Revision history for this message
Mitchell Walls (mitchwalls23) wrote :

Curious, do I need to rerun deploy each time I have to reboot or is that something you typically don't see a need for? FWIW, all of these are new and fresh CentOS 8 servers with little to no modification.

Revision history for this message
Radosław Piliszek (yoctozepto) wrote :

No, single member reboots should not need any extra intervention.

Revision history for this message
Mitchell Walls (mitchwalls23) wrote :

I have rerun deploy on all controllers. I will go without rebooting for 2 weeks then get back to you. As a side note, I have checked everything related to limits for everything system wide from, system processes to user to containers etc. They all seem to have the correct values set. I'm guessing this is some type of CentOS 8 bug. I'll do some searching and get back after the 2 weeks.
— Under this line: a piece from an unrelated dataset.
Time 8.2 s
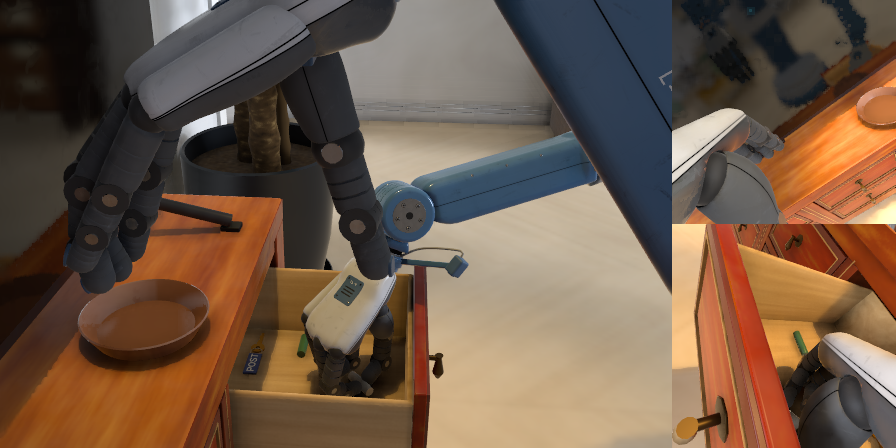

Revision history for this message
Mitchell Walls (mitchwalls23) wrote :

Rerunning deploy did not fix the issue it popped back up today. I'm out of ideas this is a production system so I'm unsure what I can do to fix it.

Revision history for this message
Mitchell Walls (mitchwalls23) wrote :

I am going to just wipe one controller at a time and start from a fresh install again. I cannot figure out any reason it is happening. I even ran an upgrade and it didn't help. I guess if it happens again, I will post back my globals.yml. I plan on not doing anything to the fresh centos 8 controller install outside of configuring network and prereqs for kolla. Hoping to fix this before the end of year because we have to go into completely stable production because of a hpc grant.

Revision history for this message
Mark Goddard (mgoddard) wrote :

If you want to debug the issue, I would suggest using the ss and lsof tools in the memcache container.

Although it says too many open files, I would guess it might actually mean sockets:

Too many open connections
accept4(): Too many open files

Revision history for this message
Radosław Piliszek (yoctozepto) wrote :

Well, sockets are files. I think all issues I've seen about 'too many open files' were about too many open sockets... as they are more likely to be opened for a longer period of time.

Revision history for this message
Mitchell Walls (mitchwalls23) wrote :

This seems very high am I wrong?

(memcached)[root@ctl-os1 /]# lsof | grep memcached | wc -l
44546

Revision history for this message
Mitchell Walls (mitchwalls23) wrote :

The one above is currently crashed due to that many open files. Here is a freshly rebooted one.

(memcached)[root@ctl-os2 /]# lsof | grep memcached | wc -l
2706

Revision history for this message
Mitchell Walls (mitchwalls23) wrote :
Revision history for this message
Mitchell Walls (mitchwalls23) wrote :

Restarting the neutron_server container drops the open files from tens of thousands to mid to high 2000. I do not see the advanced memcached pool in the neutron.conf yet. So maybe this isn't in the pip release yet?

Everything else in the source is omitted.